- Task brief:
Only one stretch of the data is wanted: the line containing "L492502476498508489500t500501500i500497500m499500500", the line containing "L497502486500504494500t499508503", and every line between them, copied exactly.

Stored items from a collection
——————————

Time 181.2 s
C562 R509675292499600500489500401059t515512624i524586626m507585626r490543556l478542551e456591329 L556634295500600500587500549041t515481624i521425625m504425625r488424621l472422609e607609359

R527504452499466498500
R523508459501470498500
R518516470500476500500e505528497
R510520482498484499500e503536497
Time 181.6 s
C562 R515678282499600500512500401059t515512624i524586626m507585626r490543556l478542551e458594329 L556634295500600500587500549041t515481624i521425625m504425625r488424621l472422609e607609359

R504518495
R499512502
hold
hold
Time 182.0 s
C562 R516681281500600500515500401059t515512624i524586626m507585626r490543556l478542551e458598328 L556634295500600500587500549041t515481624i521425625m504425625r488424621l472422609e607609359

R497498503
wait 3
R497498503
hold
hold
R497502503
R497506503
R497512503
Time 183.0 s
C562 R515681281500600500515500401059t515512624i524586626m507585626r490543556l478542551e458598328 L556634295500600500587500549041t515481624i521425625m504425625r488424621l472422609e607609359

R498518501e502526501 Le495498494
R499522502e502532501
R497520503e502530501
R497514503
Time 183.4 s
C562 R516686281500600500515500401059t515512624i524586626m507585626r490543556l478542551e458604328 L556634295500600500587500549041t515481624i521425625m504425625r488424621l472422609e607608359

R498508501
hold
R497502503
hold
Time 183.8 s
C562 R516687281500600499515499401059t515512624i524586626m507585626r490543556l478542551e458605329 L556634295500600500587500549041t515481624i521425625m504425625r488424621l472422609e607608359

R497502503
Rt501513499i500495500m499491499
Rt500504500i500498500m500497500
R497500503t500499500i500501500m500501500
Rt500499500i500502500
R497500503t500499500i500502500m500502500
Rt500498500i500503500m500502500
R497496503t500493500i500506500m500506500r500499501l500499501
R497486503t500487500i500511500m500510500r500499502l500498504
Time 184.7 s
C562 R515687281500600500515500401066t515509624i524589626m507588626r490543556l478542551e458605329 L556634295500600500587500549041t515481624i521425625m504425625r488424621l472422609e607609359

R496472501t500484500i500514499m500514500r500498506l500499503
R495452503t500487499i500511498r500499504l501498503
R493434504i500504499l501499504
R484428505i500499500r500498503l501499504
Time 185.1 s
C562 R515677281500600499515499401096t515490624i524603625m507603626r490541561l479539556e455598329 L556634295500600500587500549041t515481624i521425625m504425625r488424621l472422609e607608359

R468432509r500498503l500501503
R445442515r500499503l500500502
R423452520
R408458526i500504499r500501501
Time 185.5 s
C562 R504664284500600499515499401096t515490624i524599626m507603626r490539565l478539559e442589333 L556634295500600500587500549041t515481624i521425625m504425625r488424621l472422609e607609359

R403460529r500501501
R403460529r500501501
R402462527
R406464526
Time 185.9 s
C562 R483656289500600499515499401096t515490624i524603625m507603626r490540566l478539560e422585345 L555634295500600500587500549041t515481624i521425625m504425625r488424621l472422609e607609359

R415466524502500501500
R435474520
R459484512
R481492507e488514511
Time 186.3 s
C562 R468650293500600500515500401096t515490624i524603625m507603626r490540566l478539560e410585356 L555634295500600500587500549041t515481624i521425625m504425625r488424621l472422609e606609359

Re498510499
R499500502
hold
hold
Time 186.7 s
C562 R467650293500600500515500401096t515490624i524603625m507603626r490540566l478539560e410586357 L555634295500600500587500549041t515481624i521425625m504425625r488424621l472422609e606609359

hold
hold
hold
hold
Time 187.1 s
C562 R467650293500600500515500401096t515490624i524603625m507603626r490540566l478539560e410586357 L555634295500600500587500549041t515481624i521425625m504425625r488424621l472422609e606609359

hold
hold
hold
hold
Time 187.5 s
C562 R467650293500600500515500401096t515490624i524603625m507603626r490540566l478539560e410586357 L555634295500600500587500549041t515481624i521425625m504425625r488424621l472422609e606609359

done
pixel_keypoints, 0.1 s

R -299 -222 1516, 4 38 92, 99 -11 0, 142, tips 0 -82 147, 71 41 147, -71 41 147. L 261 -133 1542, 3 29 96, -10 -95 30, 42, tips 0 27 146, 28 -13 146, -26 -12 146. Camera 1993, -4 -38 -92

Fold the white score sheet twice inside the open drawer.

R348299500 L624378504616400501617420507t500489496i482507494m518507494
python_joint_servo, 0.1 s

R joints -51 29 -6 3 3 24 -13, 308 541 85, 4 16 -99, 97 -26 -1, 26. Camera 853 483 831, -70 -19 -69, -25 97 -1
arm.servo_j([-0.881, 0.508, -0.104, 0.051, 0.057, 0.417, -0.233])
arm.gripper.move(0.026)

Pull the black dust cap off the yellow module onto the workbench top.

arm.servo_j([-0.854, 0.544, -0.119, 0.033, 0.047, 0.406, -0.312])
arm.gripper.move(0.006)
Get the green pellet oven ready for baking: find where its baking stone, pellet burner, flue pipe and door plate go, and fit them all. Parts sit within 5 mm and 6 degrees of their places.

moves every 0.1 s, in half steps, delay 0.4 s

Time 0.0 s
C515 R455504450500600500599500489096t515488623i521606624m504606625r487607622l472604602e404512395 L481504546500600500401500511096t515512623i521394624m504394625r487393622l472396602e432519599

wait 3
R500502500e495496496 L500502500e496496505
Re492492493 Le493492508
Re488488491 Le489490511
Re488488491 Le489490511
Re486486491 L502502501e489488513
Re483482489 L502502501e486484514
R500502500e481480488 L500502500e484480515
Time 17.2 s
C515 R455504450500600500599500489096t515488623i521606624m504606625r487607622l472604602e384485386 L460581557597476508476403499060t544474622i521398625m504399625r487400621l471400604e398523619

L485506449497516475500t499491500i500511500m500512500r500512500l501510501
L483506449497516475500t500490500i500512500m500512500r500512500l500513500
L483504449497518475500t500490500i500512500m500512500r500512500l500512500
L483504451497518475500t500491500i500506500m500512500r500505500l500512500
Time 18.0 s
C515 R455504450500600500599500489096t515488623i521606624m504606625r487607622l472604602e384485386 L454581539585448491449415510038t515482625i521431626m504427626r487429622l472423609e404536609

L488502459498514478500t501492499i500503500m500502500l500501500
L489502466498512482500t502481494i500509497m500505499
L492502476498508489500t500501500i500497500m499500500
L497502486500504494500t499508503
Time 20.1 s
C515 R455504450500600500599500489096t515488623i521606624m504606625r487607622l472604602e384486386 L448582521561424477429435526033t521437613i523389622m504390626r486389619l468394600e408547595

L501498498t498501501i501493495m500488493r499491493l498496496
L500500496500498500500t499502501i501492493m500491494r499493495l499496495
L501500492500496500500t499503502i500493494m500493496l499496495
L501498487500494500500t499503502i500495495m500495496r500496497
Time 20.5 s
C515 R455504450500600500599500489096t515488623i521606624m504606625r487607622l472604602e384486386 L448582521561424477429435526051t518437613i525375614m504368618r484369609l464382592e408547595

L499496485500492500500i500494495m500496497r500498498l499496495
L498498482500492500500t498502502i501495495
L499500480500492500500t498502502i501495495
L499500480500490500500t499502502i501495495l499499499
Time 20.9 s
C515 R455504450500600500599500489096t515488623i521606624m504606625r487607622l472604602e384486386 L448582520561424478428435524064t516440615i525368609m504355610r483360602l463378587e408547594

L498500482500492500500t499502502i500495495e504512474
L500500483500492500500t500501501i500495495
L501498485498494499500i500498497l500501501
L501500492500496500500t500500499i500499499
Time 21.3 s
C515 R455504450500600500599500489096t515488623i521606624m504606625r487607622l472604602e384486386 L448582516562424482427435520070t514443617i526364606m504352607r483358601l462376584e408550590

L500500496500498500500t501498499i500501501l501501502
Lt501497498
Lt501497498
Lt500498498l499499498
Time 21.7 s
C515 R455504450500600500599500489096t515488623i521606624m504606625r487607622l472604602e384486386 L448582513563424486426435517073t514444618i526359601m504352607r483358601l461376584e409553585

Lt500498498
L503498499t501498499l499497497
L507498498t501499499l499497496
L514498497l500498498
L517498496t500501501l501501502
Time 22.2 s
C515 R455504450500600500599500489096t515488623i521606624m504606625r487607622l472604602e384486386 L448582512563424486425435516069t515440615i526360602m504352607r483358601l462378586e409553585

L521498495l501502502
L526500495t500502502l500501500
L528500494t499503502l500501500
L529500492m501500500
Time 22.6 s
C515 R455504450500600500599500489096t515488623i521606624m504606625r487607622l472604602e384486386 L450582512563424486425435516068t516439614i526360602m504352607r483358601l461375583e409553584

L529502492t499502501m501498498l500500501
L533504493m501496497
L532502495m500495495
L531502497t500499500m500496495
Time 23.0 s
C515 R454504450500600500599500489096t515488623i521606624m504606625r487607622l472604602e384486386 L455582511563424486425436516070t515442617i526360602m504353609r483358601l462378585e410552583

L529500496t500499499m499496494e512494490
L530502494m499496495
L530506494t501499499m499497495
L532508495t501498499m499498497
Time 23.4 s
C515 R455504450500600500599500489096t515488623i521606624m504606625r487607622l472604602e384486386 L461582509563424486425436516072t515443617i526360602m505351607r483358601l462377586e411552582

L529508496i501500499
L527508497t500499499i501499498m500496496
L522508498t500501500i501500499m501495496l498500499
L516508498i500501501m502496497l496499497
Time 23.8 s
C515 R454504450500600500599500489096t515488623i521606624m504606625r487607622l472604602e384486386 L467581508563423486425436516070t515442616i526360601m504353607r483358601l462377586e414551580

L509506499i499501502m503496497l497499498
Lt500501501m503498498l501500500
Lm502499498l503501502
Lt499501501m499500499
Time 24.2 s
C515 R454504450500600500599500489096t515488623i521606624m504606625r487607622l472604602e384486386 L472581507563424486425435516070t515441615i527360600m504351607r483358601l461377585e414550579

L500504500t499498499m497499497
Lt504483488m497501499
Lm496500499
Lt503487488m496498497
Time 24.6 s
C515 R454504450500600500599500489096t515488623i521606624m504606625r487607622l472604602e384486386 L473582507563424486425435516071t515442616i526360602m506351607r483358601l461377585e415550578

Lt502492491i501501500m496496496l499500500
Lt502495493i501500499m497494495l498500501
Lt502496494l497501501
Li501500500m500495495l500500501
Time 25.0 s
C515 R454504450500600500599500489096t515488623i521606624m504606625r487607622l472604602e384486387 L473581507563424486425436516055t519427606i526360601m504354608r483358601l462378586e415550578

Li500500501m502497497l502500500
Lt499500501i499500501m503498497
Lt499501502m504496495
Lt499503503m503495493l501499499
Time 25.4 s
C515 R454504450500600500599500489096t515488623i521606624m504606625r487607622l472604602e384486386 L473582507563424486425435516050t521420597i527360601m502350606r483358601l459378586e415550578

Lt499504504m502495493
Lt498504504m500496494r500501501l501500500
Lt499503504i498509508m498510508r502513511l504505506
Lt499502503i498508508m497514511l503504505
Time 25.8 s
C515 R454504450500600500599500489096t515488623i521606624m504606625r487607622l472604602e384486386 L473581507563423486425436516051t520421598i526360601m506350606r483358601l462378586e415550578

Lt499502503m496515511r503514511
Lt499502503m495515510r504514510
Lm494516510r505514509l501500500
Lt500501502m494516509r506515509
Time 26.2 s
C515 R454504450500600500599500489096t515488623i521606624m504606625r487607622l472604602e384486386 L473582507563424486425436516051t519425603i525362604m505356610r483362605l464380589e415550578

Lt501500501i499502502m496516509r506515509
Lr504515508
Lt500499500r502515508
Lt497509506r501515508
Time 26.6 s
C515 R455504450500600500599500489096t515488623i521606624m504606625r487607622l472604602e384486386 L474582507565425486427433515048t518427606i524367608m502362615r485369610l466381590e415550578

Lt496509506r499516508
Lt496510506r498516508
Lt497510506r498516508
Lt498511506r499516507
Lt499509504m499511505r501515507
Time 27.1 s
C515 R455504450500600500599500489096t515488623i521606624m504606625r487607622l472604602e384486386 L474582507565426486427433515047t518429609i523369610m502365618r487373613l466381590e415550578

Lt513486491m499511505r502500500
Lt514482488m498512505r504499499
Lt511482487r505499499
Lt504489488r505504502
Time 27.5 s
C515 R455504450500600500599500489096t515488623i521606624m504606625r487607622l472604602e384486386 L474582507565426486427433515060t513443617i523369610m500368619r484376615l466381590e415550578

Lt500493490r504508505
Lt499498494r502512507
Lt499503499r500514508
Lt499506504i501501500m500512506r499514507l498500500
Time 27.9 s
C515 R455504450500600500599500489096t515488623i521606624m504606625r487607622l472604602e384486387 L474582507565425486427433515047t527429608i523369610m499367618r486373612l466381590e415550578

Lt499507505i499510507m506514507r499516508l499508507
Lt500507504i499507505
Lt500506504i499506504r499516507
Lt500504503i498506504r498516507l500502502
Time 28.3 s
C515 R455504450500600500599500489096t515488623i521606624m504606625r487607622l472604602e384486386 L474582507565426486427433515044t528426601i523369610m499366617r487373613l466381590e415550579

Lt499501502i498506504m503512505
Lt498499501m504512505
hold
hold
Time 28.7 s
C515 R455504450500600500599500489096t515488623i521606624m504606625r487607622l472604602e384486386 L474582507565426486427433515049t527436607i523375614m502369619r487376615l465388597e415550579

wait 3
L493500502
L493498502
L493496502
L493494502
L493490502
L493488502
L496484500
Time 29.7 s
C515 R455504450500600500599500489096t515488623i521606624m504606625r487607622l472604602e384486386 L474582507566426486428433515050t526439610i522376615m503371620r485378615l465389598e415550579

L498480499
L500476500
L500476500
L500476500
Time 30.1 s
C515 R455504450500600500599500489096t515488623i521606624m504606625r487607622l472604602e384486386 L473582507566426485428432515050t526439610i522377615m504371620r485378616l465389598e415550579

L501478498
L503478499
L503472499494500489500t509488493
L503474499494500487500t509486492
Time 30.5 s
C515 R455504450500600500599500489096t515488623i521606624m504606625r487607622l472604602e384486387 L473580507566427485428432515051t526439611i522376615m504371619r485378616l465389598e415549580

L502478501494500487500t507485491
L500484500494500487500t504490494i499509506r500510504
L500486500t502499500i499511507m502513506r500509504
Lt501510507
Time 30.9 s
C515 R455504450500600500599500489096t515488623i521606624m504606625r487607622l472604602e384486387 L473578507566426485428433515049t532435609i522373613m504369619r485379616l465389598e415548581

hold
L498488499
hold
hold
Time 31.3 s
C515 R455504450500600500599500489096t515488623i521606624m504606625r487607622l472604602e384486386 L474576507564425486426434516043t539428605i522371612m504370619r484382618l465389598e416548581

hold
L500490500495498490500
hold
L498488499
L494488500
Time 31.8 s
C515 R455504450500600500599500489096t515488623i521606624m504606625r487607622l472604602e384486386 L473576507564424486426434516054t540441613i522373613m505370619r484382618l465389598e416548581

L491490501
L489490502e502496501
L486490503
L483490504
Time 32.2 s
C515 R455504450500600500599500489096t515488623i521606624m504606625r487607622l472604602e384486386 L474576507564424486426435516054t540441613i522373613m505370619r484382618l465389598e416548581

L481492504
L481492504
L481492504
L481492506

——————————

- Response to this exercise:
L492502476498508489500t500501500i500497500m499500500
L497502486500504494500t499508503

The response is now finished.